The title page of one of my books, A Gift from Bob, carries a quote from the father of psychotherapy Sigmund Freud (below). It reads: “Time spent with cats is never wasted.”
At the time they were written, a hundred years or so ago, they weren’t exactly regarded as the wisest words the great man had ever committed to paper. A century later, however, they seem as profound as almost anything Freud wrote about the human mind.
Scientists now acknowledge that animals can transform our lives. They can provide vital emotional and psychological help to people suffering from everything from loneliness to epilepsy, illiteracy to terminal illness. Time spent with cats, dogs, rabbits, hamsters, horses – you name it – is most definitely never wasted. Quite the opposite, in fact, as I know all too well.
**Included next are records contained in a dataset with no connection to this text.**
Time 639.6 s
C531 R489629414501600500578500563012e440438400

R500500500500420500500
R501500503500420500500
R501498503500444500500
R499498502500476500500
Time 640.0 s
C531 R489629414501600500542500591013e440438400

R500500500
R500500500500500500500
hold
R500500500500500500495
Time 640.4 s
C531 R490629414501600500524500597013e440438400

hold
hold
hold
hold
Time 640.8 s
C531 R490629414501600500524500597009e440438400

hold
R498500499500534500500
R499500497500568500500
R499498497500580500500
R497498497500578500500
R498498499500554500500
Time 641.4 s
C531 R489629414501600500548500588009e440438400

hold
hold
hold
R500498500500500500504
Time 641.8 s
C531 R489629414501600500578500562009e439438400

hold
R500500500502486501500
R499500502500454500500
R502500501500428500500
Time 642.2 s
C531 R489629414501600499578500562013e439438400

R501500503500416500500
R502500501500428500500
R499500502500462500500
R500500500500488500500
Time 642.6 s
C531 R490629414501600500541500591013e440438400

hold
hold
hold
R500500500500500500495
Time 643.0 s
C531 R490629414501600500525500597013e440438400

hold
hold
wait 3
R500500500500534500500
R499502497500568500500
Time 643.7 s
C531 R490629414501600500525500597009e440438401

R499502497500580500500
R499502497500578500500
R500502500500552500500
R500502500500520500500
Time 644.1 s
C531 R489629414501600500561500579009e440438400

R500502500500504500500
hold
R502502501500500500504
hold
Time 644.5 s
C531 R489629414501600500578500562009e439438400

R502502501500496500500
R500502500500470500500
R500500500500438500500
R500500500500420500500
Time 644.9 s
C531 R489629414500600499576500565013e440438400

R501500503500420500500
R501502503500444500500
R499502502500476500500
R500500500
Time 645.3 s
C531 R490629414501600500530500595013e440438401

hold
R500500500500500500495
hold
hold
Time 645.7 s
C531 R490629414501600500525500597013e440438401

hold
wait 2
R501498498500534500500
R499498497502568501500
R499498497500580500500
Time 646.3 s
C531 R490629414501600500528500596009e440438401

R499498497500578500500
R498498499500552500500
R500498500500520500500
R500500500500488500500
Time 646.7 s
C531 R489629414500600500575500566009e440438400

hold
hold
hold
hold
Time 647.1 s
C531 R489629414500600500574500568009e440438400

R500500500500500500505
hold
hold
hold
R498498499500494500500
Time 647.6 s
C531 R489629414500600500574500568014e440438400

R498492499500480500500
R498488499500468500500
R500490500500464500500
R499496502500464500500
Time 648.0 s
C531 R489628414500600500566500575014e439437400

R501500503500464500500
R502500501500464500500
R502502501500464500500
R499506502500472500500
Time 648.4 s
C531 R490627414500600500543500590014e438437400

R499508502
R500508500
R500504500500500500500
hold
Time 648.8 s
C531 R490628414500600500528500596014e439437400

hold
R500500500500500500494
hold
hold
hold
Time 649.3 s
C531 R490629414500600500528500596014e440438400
No one is more aware of animals’ almost superhuman healing powers than me. I have loved cats for most of my life and, nine years ago, forged a bond with one particular feline, an injured street cat that I named Bob. I was at a particularly low ebb at the time, recovering from addiction and a period of homelessness. After taking him in and nursing him back to health, Bob gave me the direction, the sense of purpose, the responsibility, the love and – perhaps most of all – the hope I needed to set my life back on track. He saved my life, in many ways. Around the UK – and the world – other animals are doing the same every day, many of them as part of a growing number of charities raising awareness of the magic of animal therapy.
Bob and I, for instance, have raised funds for the Ebony Horse Club in London, where underprivileged children benefit from interacting with and riding ponies. Bob and I have visited their centre (pictured, bottom) and seen, at first hand, the amazing work they do. By exposing children from some of the toughest estates in south London to horses, they give them life skills and a sense of well-being that they simply wouldn’t get in their home environments. Children learn not just to ride horses but to clear out stables, to interact with other children and to generally improve their social skills. It’s a wonderful place.
These amazing charities also use animals for another vital cause, one that Bob and I have tried to promote – literacy
While the Ebony Horse Club focuses on young people, a similar charity, the Elisabeth Svendsen Trust, takes donkeys rather than ponies into residential care homes and hospices across the UK to brighten the days of people at the other end of life.